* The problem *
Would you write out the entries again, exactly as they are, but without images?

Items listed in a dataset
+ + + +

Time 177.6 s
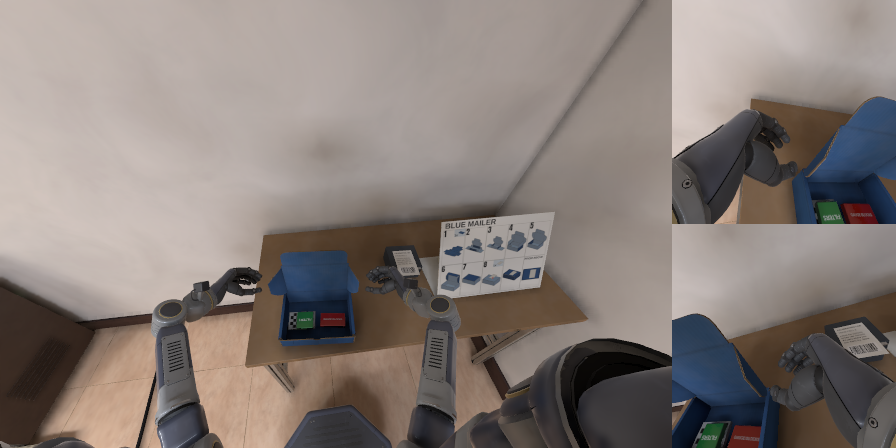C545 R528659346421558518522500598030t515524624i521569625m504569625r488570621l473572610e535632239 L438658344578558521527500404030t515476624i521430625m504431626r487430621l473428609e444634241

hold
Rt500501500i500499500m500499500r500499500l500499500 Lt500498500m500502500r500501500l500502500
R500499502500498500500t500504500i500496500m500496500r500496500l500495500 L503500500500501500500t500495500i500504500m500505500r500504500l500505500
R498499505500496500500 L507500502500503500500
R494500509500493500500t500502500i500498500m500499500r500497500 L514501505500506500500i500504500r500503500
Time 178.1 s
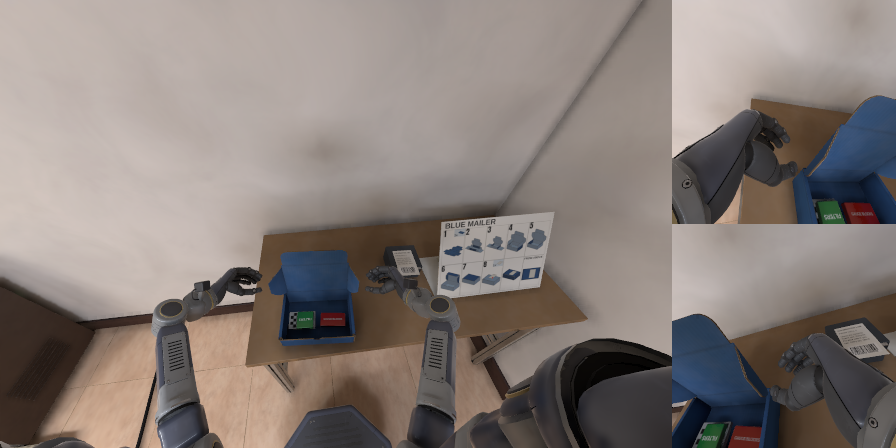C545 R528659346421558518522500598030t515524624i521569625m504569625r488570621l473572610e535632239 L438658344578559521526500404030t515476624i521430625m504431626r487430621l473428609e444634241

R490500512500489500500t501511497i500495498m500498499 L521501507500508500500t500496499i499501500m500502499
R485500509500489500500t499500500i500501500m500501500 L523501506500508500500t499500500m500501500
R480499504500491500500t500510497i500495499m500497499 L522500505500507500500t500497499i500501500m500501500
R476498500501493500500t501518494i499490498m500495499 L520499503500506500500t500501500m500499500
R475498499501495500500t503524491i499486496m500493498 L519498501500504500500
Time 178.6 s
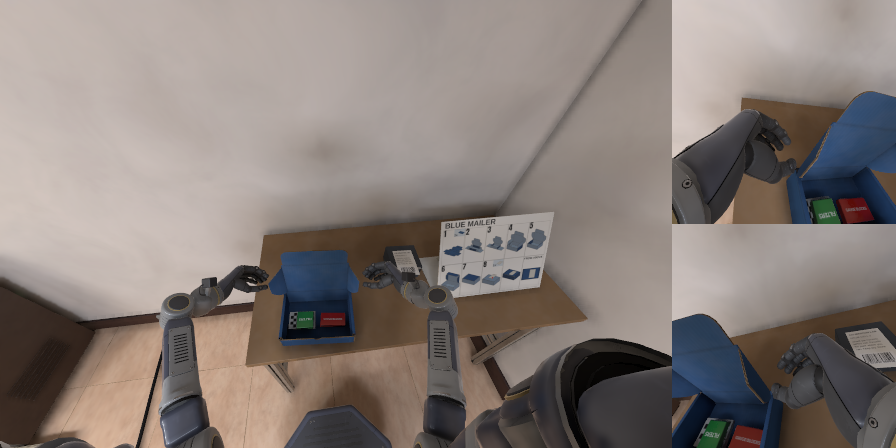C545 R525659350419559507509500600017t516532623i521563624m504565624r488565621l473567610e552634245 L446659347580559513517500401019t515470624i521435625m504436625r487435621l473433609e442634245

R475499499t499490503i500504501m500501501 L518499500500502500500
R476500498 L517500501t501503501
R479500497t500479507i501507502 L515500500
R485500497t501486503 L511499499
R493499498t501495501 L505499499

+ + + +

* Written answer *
Time 177.6 s
C545 R528659346421558518522500598030t515524624i521569625m504569625r488570621l473572610e535632239 L438658344578558521527500404030t515476624i521430625m504431626r487430621l473428609e444634241

hold
Rt500501500i500499500m500499500r500499500l500499500 Lt500498500m500502500r500501500l500502500
R500499502500498500500t500504500i500496500m500496500r500496500l500495500 L503500500500501500500t500495500i500504500m500505500r500504500l500505500
R498499505500496500500 L507500502500503500500
R494500509500493500500t500502500i500498500m500499500r500497500 L514501505500506500500i500504500r500503500
Time 178.1 s
C545 R528659346421558518522500598030t515524624i521569625m504569625r488570621l473572610e535632239 L438658344578559521526500404030t515476624i521430625m504431626r487430621l473428609e444634241

R490500512500489500500t501511497i500495498m500498499 L521501507500508500500t500496499i499501500m500502499
R485500509500489500500t499500500i500501500m500501500 L523501506500508500500t499500500m500501500
R480499504500491500500t500510497i500495499m500497499 L522500505500507500500t500497499i500501500m500501500
R476498500501493500500t501518494i499490498m500495499 L520499503500506500500t500501500m500499500
R475498499501495500500t503524491i499486496m500493498 L519498501500504500500
Time 178.6 s
C545 R525659350419559507509500600017t516532623i521563624m504565624r488565621l473567610e552634245 L446659347580559513517500401019t515470624i521435625m504436625r487435621l473433609e442634245

R475499499t499490503i500504501m500501501 L518499500500502500500
R476500498 L517500501t501503501
R479500497t500479507i501507502 L515500500
R485500497t501486503 L511499499
R493499498t501495501 L505499499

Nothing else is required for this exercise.